Mesele rezerv mi algı mı?
Göz kendini göremez. Türkiye de kendi ekonomisindeki başkalaşımı göremiyor. Tekeri patlamış arabamızın patlak tekerinden habersiz tam gaz yol alıyoruz. Fiyat genel düzeyinde istikrar tek başına para politikasıyla sağlanamıyor. Neoliberal politikalarımız bize finansal dinginliği getirmiyor. Tarımsal üretimle kendi kendine yeten birkaç ülkeden biriydik. Bugün küresel tarımın en gedikli net ithalatçısıyız.
Genç, dinamik, hızlı büyüyebilen bir o kadar da eğitimsiz çalışabilir nüfusa sahibiz. Kadın istihdam oranımız Avrupa ortalamalarının çok altında. Eğitimsiz derken gıda, turizm, finans, bilişim imalat sanayi gibi; ekonomimize dama taşı olmuş sektörlerde istihdam açığımızdan söz ediyorum. Eğitim kurumlarımızın ekonomiye sunduğu istihdamla talep edilen işgücü uyuşmuyor. Sonuç olarak eğitimli genç nüfusumuzda işsizlik oranı %30’lara dayanıyor.
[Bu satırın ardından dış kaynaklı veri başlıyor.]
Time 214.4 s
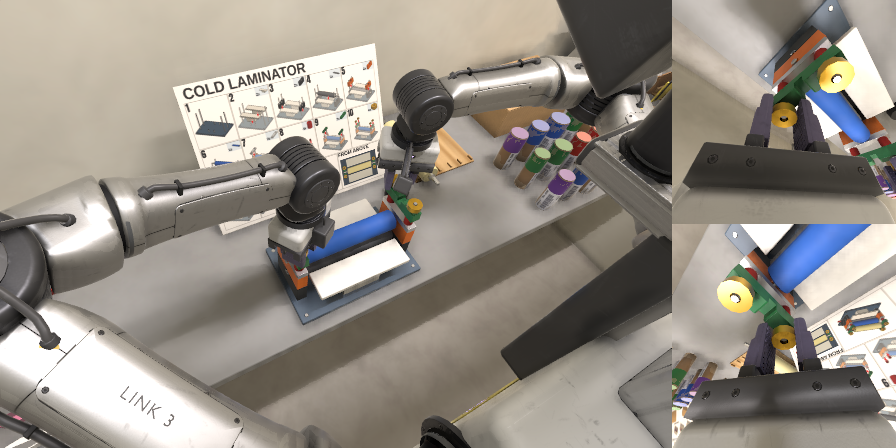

Manşet işsizliğin %15’ler civarında olduğu hatırlandığında, oransal olarak tam iki katı büyüklükte bir genç işsiz kitlesiyle karşı karşıya olduğumuzu düşünebiliriz.
Merkezin Brüt Rezervleri ve TL’nin Değeri
TL’nin yitirdiği değer kadar rezerv de eriyor
Döviz büfelerinin vitrinlerinde görmeye alışık olduğumuz (Cuma kapanışıyla 5.94) 1 USD’ın TL karşılığı şeklindeki resme bu kez, 1 TL’nin USD olarak bakalım. TL’nin nominal yani enflasyonla düzeltilmemiş değer kaybıyla, uluslararası rezerv varlıklarımızı kıyaslayalım. Uluslararası rezerv varlıkların iki alt bileşeni brüt merkez bankası rezervleri ile altın rezervleri yer alıyor. Öyleyse bunu iki farklı rezervi yine farklı grafiklerde incelemek gerekmektedir. İlk grafikte yer alan Merkez’in brüt döviz rezervleri, TL’nin değer kaybı grafiğiyle birebir paralel seyreden bir eğilim içinde kalıyor. TL’nin yitirdiği değer kadar merkez bankasının brüt döviz rezervi de eriyor.
Altın Rezervleri ve Ons Başına USD Değeri
İkinci grafikte ise altın rezervlerinin USD karşılığı değerinin dalgalı seyri yer almaktadır. Dalgalanma altının uluslararası ons başına USD değerine bağlı bir trend izliyor. Brüt merkez bankası rezervindeki düşüşün eğimi, TL’nin USD karşısındaki değer yitim grafiğinin eğimiyle birebir örtüşüyor. TL deki algı bozulmasıyla USD karşısındaki değer kaybı, brüt merkez bankası rezervlerine olduğu gibi yansıyor.
Algı bozulmasının ekonomimizde kısa vadeli tüm dengeleri alt üst etmesi yeni bir olgu değildir. Kurda istikrar USD rezerv satışıyla elde edilemez. USD için senyoraj yetkisi olan FED bile, bunu olağanüstü koşullarda yapar. Çin’in 3.1 trilyon USD rezervi olmasına rağmen, konu Yuan’ı savunmak olsaydı, bunu rezervleri satarak değil de Yuan faizlerini artırarak yapardı. Rezervlerini ucuza kaptırmak, RBC için önemli bir itibar kaybı olacaktır. Bir yandan da Yuan’ın değerini artıracak para ve maliye politikalarını devreye almak gerekecektir. Türbülans koşullarında artırılmış olan politika faizi, finansal dinginliğe geri dönüldüğünde eski seviyelerine çekilebilir. Vergi teşvikleriyle ekonomiye dinamizm kazandırmaya çalışılır. Bir yanda da yapısal reformlar hayata geçirilir. Türkiye için algı bu kadar bozulmuşken yapısal reformlara girişmek zorunda kalmış olmaksa, bir başka talihsiz açmazımızdır. Vergi teşvikleri için düşük kamusal borç oranımız bize bir kapı açabiliyor. Zaten bu olanağı da aktif olarak kullanıyoruz. Ya TL’yi cazip kılacak faizler? Faiz konusunda politikamız henüz net değil. Ameliyathane kapısında beklemeye alınmış hasta gibiyiz. Yatırımcının Türkiye algısının düzelmesi için beklememiz gerekecek.